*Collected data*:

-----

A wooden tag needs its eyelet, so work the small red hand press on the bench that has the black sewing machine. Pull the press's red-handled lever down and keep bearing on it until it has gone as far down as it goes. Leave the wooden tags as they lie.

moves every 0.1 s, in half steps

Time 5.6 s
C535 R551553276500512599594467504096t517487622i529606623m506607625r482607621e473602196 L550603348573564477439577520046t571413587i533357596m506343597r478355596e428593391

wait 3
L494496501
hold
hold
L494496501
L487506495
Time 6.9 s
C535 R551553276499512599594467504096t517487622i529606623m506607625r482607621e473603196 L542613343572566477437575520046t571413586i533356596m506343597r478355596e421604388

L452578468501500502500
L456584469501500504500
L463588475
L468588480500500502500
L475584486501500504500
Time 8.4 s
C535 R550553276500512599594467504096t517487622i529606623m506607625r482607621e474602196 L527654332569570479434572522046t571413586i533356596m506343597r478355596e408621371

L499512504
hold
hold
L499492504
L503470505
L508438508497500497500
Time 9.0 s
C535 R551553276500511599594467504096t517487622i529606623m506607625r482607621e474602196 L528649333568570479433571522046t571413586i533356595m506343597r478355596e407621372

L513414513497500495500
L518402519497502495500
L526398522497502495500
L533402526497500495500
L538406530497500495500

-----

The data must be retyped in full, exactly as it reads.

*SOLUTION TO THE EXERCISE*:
A wooden tag needs its eyelet, so work the small red hand press on the bench that has the black sewing machine. Pull the press's red-handled lever down and keep bearing on it until it has gone as far down as it goes. Leave the wooden tags as they lie.

moves every 0.1 s, in half steps

Time 5.6 s
C535 R551553276500512599594467504096t517487622i529606623m506607625r482607621e473602196 L550603348573564477439577520046t571413587i533357596m506343597r478355596e428593391

wait 3
L494496501
hold
hold
L494496501
L487506495
Time 6.9 s
C535 R551553276499512599594467504096t517487622i529606623m506607625r482607621e473603196 L542613343572566477437575520046t571413586i533356596m506343597r478355596e421604388

L452578468501500502500
L456584469501500504500
L463588475
L468588480500500502500
L475584486501500504500
Time 8.4 s
C535 R550553276500512599594467504096t517487622i529606623m506607625r482607621e474602196 L527654332569570479434572522046t571413586i533356596m506343597r478355596e408621371

L499512504
hold
hold
L499492504
L503470505
L508438508497500497500
Time 9.0 s
C535 R551553276500511599594467504096t517487622i529606623m506607625r482607621e474602196 L528649333568570479433571522046t571413586i533356595m506343597r478355596e407621372

L513414513497500495500
L518402519497502495500
L526398522497502495500
L533402526497500495500
L538406530497500495500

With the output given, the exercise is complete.